Let’s hear every child’s voice this Children’s Mental Health Week

Vicky L, smiling to camera with a pink and purple striped cardigan

Vicky Lysons, Clinical Impact Manager and Art Psychotherapist

It’s Children’s Mental Health Week and Heart Essex invited Vicky Lysons, our Clinical Impact Manager and Art Psychotherapist, to talk about the current state of children’s mental health.

Read on to hear Vicky’s thoughts on the conversations being held during this awareness week.

How would you describe the current state of children’s mental health?

We are finding that children and young people are struggling, and this is reflected in our referrals and people who are coming to us for our service.  

“56% of the children who come to us are presenting with four or more concerns. For context, pre-pandemic that was maybe one or two.”

The number of concerns and the complexity of them is much higher now than it was three or four years ago. This also tallies with a recent report from the NHS in November last year which stated that one in five young people aged 8 to 16 have a probable mental health condition. The seriousness of youth mental health concerns is reflected locally and nationwide - children are struggling at the moment and there's a lot of pressure and demand being placed on them.
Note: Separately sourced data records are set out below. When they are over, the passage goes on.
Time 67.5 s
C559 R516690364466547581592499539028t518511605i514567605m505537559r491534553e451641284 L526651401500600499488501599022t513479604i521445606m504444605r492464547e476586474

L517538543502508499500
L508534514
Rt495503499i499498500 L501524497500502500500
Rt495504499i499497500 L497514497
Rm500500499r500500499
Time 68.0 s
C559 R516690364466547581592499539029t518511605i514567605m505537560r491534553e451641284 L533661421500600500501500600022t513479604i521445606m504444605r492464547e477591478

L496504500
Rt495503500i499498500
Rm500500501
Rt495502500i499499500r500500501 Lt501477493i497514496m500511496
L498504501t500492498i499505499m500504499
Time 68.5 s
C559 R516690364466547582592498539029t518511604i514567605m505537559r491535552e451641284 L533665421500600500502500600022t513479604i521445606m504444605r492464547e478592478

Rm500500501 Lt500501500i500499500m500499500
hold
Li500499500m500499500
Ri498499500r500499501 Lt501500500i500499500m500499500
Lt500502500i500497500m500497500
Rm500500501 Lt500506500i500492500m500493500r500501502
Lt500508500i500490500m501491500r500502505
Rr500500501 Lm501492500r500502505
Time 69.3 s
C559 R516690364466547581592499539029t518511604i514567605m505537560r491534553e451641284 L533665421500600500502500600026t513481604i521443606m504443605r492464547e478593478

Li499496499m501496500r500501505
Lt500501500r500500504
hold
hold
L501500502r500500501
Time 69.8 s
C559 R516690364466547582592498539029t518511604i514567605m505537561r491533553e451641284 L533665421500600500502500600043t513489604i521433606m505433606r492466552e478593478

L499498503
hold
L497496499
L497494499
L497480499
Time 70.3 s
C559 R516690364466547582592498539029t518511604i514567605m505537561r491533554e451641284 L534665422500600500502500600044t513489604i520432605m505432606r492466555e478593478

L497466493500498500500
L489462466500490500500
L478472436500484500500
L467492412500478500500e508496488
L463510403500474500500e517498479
Have factors like the cost-of-living crisis and social media made things worse?

The cost of living

The cost-of-living crisis has certainly added additional pressure onto families. Young people will be seeing their parents perhaps more stressed about bills or struggling more with life.
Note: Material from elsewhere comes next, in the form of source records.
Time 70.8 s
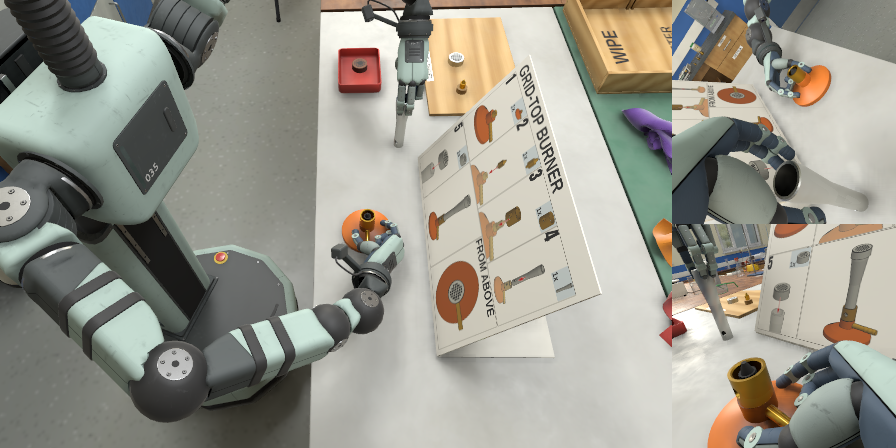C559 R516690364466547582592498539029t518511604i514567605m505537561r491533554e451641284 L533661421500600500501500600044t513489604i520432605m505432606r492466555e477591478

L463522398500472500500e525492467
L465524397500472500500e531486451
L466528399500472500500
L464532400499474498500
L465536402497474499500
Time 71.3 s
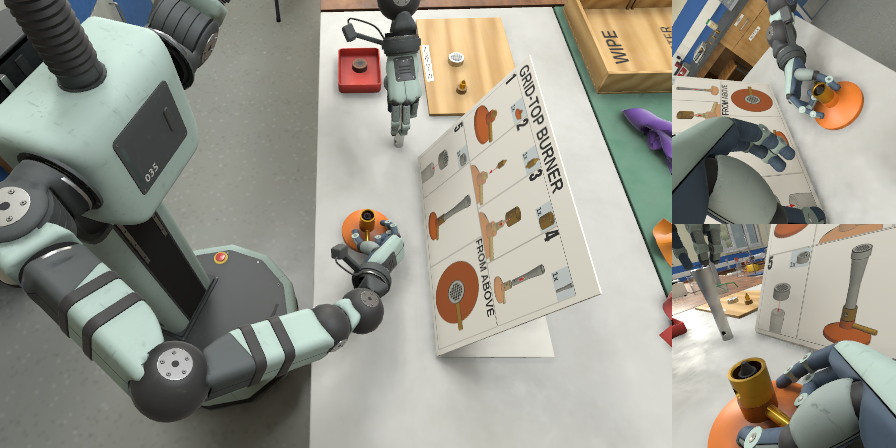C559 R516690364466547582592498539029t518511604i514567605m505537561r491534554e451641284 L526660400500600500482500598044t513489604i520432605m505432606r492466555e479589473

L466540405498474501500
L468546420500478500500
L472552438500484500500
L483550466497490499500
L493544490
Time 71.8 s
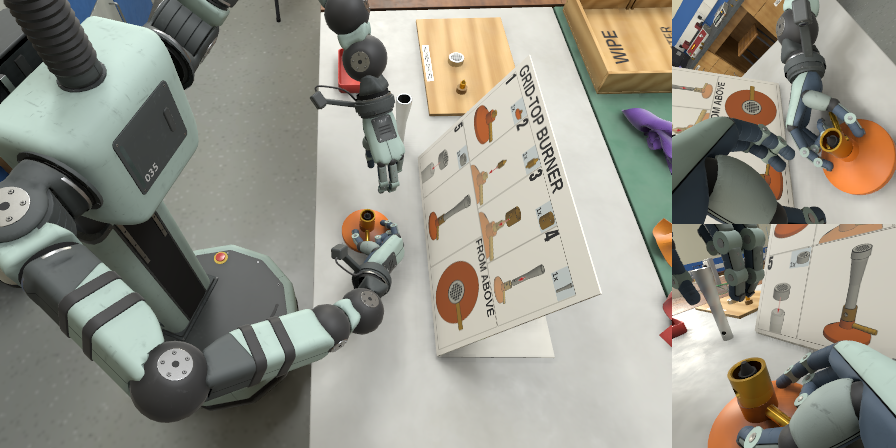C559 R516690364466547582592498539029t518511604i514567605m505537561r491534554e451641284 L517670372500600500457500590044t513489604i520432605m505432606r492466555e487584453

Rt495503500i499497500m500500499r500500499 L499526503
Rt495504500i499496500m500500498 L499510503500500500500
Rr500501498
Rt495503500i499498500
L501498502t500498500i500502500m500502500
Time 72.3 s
This is particularly true after coming out of ‘lockdown’ where essentially it felt like everything was back to normal. Families were still figuring out how to do ‘normal’ again, and what normal looked like. And then an increase in energy bills came, followed by an increase in interest rates, which in turn impacted food costs.
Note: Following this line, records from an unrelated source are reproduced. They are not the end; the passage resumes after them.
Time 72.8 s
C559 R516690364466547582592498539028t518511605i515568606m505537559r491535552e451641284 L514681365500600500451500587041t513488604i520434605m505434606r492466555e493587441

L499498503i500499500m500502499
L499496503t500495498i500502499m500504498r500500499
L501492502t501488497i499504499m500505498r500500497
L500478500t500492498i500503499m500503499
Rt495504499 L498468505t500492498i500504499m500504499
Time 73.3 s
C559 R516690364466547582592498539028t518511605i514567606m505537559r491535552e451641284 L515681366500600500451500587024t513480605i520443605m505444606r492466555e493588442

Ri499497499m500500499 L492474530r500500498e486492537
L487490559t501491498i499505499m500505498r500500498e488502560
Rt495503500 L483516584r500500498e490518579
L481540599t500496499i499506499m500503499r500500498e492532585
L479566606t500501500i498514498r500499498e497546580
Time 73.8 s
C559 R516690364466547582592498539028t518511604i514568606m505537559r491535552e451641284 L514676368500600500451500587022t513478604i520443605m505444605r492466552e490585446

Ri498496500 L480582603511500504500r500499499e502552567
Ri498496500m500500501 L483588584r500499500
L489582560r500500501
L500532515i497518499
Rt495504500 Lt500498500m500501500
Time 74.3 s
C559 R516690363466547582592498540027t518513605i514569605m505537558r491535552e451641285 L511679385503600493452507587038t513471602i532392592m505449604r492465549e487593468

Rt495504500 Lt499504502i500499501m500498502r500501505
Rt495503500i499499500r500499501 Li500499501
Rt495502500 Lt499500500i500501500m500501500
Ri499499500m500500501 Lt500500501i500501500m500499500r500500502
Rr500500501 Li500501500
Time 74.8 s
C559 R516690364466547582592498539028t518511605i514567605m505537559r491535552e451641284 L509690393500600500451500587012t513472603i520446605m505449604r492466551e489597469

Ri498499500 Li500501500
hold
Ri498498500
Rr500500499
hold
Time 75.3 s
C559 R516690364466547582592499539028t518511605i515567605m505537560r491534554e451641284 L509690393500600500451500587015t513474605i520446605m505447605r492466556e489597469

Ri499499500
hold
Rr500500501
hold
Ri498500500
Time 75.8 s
So yes, that added pressure of the cost of living is a stress that will be absorbed by everybody. Children are very tuned in to how their parents are while coping with stress and anxiety, so there will be ripples from this that they feel.

Social media

You could say that social media is making things worse. If we view social media as a window to the world, if we look through everything is pretty much unfiltered. It also means that young people, like all of us, have views into events that are going on in the world that (before social media) we wouldn't ordinarily have seen on a day-to-day basis. And of course, some of those things are incredibly shocking.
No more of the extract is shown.